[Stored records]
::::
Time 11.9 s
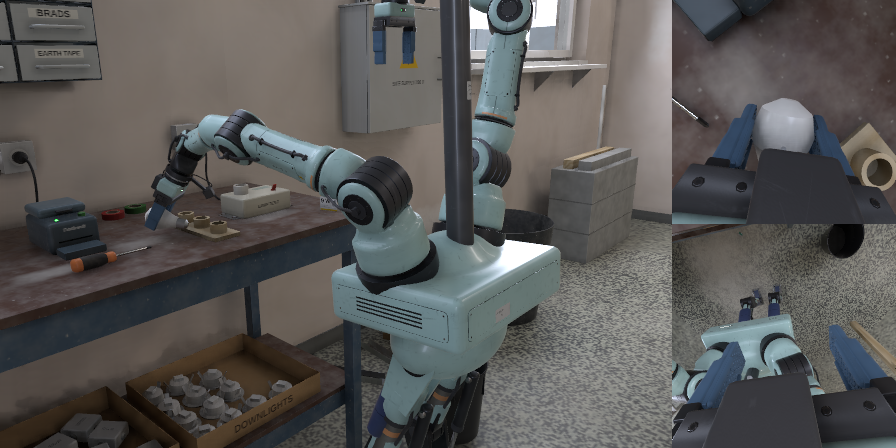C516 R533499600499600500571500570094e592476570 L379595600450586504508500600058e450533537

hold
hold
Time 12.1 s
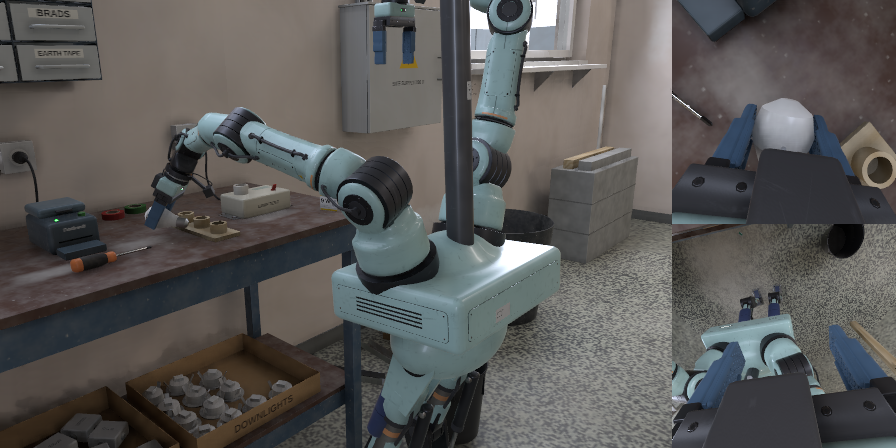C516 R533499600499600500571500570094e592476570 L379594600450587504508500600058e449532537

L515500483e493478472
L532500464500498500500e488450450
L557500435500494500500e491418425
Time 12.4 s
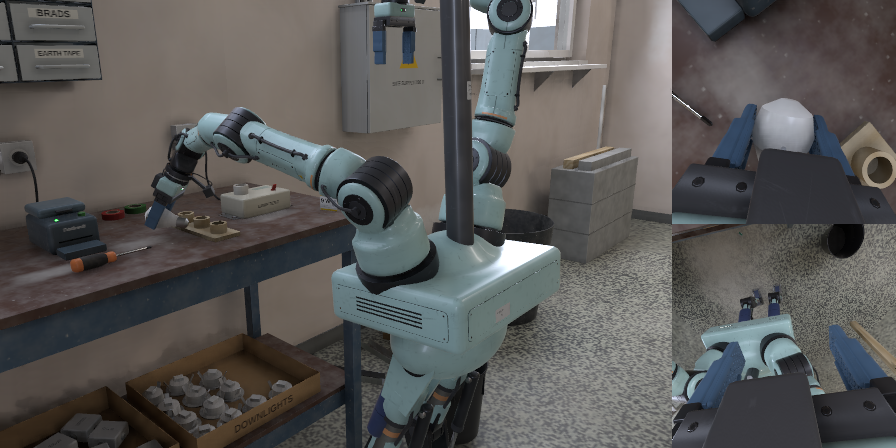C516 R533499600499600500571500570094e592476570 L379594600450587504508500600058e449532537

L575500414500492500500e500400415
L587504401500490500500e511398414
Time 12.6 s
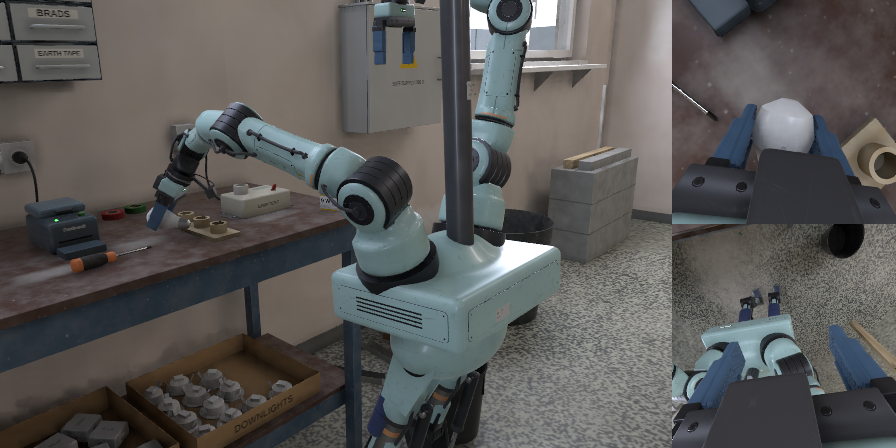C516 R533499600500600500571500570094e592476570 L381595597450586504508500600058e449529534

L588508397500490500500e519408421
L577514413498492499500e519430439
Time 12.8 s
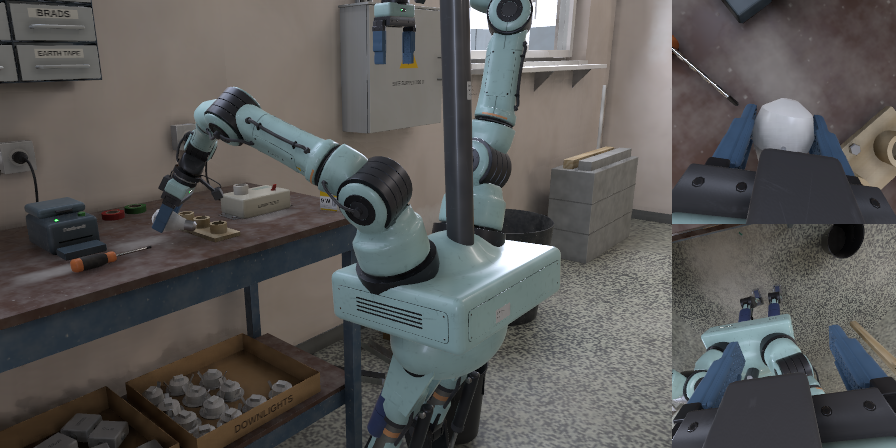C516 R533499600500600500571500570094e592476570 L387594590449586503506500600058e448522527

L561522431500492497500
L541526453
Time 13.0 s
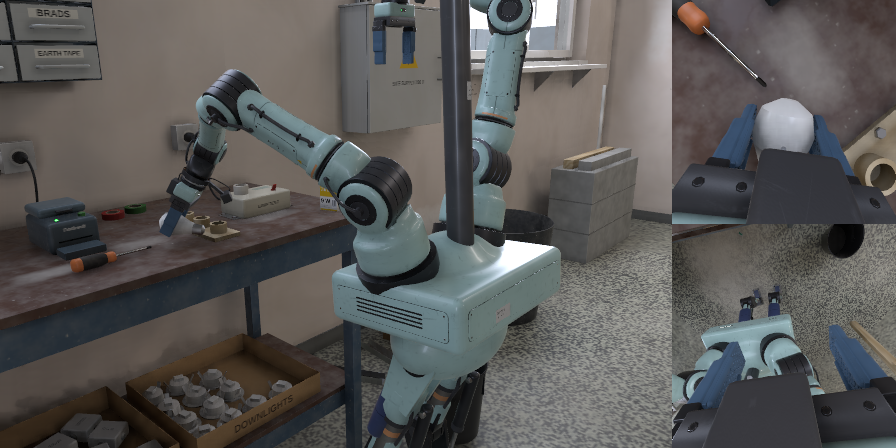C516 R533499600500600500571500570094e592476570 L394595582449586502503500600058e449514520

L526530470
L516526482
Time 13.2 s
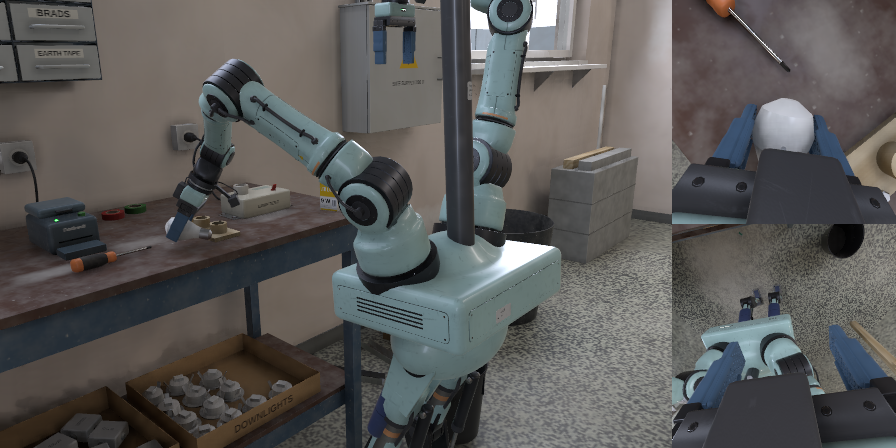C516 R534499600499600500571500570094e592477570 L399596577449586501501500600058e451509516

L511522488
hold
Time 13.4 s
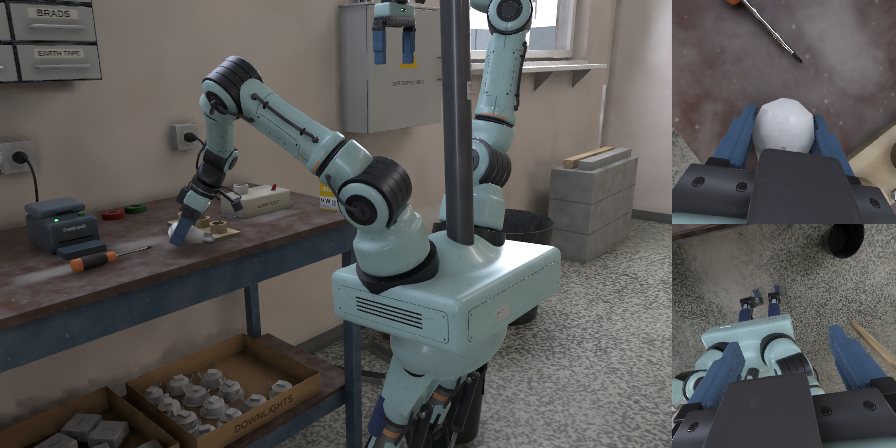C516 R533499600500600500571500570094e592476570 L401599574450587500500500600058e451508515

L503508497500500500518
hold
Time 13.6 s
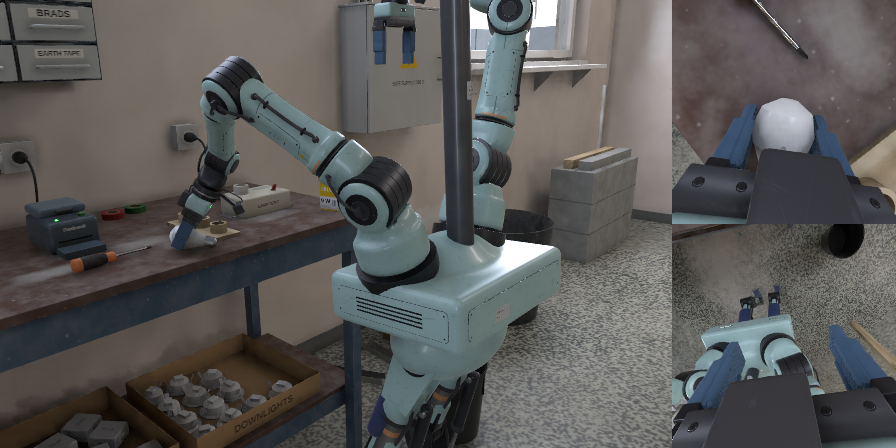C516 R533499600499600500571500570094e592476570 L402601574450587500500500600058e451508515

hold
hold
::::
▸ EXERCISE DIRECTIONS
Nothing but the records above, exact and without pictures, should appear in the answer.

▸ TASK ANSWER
Time 11.9 s
C516 R533499600499600500571500570094e592476570 L379595600450586504508500600058e450533537

hold
hold
Time 12.1 s
C516 R533499600499600500571500570094e592476570 L379594600450587504508500600058e449532537

L515500483e493478472
L532500464500498500500e488450450
L557500435500494500500e491418425
Time 12.4 s
C516 R533499600499600500571500570094e592476570 L379594600450587504508500600058e449532537

L575500414500492500500e500400415
L587504401500490500500e511398414
Time 12.6 s
C516 R533499600500600500571500570094e592476570 L381595597450586504508500600058e449529534

L588508397500490500500e519408421
L577514413498492499500e519430439
Time 12.8 s
C516 R533499600500600500571500570094e592476570 L387594590449586503506500600058e448522527

L561522431500492497500
L541526453
Time 13.0 s
C516 R533499600500600500571500570094e592476570 L394595582449586502503500600058e449514520

L526530470
L516526482
Time 13.2 s
C516 R534499600499600500571500570094e592477570 L399596577449586501501500600058e451509516

L511522488
hold
Time 13.4 s
C516 R533499600500600500571500570094e592476570 L401599574450587500500500600058e451508515

L503508497500500500518
hold
Time 13.6 s
C516 R533499600499600500571500570094e592476570 L402601574450587500500500600058e451508515

hold
hold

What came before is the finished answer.